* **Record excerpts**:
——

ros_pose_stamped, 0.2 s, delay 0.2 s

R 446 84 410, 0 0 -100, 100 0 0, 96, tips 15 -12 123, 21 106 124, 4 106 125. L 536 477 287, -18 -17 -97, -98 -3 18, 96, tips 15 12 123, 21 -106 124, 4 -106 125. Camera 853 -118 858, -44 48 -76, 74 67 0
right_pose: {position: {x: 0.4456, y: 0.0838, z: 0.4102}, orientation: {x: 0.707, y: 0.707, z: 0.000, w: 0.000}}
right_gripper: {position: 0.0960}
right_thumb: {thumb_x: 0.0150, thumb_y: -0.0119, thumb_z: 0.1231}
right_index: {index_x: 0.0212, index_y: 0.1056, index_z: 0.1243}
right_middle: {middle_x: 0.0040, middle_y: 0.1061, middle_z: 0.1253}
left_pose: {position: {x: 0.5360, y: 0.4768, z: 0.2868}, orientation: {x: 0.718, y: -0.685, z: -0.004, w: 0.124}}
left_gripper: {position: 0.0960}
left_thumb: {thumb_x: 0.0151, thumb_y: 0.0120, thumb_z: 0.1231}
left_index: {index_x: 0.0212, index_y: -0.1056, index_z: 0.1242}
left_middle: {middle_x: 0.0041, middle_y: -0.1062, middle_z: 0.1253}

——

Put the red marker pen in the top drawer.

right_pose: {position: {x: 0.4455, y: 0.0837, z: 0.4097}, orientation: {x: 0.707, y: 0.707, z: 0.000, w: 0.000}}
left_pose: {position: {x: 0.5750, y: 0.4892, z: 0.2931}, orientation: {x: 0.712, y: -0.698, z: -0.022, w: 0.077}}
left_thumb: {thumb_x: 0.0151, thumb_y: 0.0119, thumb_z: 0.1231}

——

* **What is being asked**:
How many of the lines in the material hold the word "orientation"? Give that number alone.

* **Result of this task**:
4